Cover image: unsplash.com CCO

Jessica Graves_02-1

  1. What project have you worked on do you wish you could go back to, and do better?

I worked with Dr. Laurens Mets on an iteration of the technology behind Electrochaea, a device where microbes convert waste electricity to clean natural gas. My job was to translate models from electrochemistry journals into code, to help simulate, measure and optimize the parameters of the device. We needed to facilitate electron transport and keep the microbes happy. Read papers, write code, and design alternative energy technology with math + data?! I would hand my past self How to Design Programs as a guide and learn to re-implement from scratch in an open source language. 

  1. What advice do you have to younger analytics professionals and in particular PhD students in the Sciences?

Listen! If you are a data scientist, listen carefully to the business problems of your industry, and see the problems for what they are, rather than putting the technical beauty of and personal interest in the solution first and foremost. You may find it’s more important to you to work with a certain type of problem than it is to work at a certain type of company, or vice versa. Watch very carefully when your team expresses frustration in general – articulate problems that no one knows they should be asking you to solve. At the same time, it can be tempting to work on a solution that has no problem. If you’re most interested in a specific machine learning technique, can you justify its use over another, or will high technical debt be a serious liability? Will a project be leveragable (legally, financially, technically, operationally)? Can you quantify the risk of not doing a project? 

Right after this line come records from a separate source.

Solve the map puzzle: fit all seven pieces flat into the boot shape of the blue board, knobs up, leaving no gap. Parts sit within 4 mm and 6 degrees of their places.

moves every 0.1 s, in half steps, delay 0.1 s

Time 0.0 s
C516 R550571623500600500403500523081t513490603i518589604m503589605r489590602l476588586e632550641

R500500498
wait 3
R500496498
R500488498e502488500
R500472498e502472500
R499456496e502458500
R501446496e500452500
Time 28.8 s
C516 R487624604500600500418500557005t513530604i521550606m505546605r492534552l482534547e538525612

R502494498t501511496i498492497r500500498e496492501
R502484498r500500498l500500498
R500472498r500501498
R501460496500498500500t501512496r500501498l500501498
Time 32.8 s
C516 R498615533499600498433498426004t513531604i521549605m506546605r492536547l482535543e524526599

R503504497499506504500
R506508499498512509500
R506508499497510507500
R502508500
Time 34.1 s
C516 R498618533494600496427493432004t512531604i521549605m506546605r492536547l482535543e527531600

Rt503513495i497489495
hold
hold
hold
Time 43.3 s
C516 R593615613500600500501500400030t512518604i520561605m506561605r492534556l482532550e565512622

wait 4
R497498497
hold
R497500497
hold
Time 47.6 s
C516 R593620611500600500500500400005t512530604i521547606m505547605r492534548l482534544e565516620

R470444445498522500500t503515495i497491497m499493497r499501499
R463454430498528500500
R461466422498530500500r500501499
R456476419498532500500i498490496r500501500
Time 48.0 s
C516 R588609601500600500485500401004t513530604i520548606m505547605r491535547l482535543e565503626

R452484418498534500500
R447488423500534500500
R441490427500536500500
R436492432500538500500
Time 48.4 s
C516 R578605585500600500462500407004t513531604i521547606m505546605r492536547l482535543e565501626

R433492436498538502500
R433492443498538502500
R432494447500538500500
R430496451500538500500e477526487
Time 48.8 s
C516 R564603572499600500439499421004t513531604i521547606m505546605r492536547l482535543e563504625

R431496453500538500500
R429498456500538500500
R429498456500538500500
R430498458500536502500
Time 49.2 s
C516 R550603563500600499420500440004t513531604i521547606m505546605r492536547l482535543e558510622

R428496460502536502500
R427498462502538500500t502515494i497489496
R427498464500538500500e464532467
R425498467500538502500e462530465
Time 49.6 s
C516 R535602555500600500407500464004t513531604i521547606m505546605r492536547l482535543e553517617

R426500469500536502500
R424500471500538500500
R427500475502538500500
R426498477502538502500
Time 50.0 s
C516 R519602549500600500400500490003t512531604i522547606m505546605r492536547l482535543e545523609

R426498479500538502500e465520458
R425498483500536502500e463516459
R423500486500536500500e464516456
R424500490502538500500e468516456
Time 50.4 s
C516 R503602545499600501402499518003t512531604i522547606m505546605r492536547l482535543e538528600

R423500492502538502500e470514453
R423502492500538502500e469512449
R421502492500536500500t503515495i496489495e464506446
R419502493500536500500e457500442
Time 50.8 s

  1. What do you wish you knew earlier about being a data scientist?

I wish I realized that data science is classical realist painting.

Classical realists train to accurately represent a 3D observation as a 2D image. In the strictest cases, you might not be allowed to use color for 1-3 years, working only with a stick of graphite, graduating to charcoal and pencils, eventually monotone paintings. Only after mastering the basics of form, line, value, shade, tone, are you allowed a more impactful weapon, color. With oil painting in particular, it matters immensely in what order at what layer you add which colors, which chemicals compose each color, of which quality pigment, at what thickness, with what ratio of which medium, with which shape of brush, at what angle, after what period of drying. Your primary objective is to continuously correct your mistakes of translating what you observe and suspending your preconception of what an object should look like.

There are many parallels with data science. At no point as a classical realist painter should you say, ‘well it’s a face, so I’m going to draw the same lines as last time’ just like as a data scientist, you should look carefully at the data before applying algorithm x, even if that’s what every blog post Google surfaces to the top of your results says to do in that situation. You have to be really true to what you observe and not what you know – sometimes a hand looks more like a potato than a hand, and obsessing over anatomical details because you know it’s a hand is a mistake. Does it produce desirable results in the domain of problems that you’re in? Are you assuming Gaussian distributions on skewed data? Did you go directly to deep learning when logistic regression would have sufficed? I wish I knew how often data science course offerings are paint by numbers. You won’t get very far once the lines are removed, the data is too big to extract on your laptop, and an out-of-memory error pops up running what you thought was a pretty standard algorithm on the subset you used instead. Let alone that you have to create or harvest the data set in the first place – or sweet talk someone into letting you have access to it.  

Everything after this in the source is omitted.